M. Georges Mouly attire l'attention de M. le ministre délégué au logement et à la ville sur les difficultés rencontrées par les candidats à la construction d'une maison individuelle pour trouver une assurance dommage ouvrage lorsqu'ils réalisent leur projet en recourant à des entreprises séparées avec ou sans maître d'oeuvre. Alors que la loi impose la souscription d'une assurance dommage ouvrage, le marché ne permet pas de s'assurer. La situation ne cesse de se détériorer et il lui demande s'il envisage d'engager une réflexion sur le bien-fondé de l'assurance dommage ouvrage et sur les modalités d''intervention des assureurs.

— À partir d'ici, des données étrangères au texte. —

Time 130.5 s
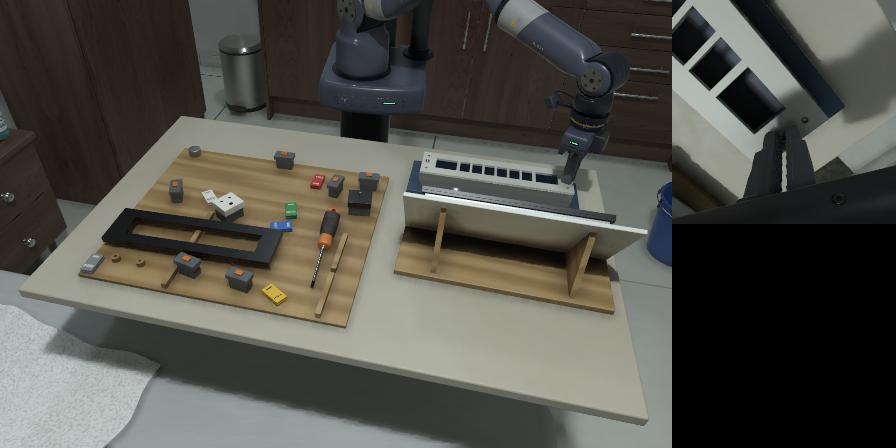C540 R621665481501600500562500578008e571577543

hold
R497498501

Transmise au Ministère de l'équipement, des transports, de l'aménagement du territoire, du tourisme et de la mer



Réponse du Ministère de l'équipement, des transports, de l'aménagement du territoire, du tourisme et de la mer

publiée dans le JO Sénat du 17/02/2005 - page 483

La souscription de l'assurance dommage-ouvrage est obligatoire pour le maître d'ouvrage. En cas de refus d'un assureur de couvrir le risque décennal, les assujettis à l'obligation d'assurance disposent d'un moyen coercitif. En effet, le législateur a prévu que le bureau central de tarification fixe, à la demande de l'assuré, le montant de la prime moyennant laquelle l'entreprise d'assurance est tenue de garantir le risque qui lui a été proposé. Le Gouvernement n'envisage pas de revenir sur ce dispositif et reste au demeurant persuadé du bien-fondé de l'assurance dommage-ouvrage qui constitue une garantie de préfinancement rapide des travaux de réparation de nature décennale et qui est protectrice du particulier, maître d'ouvrage.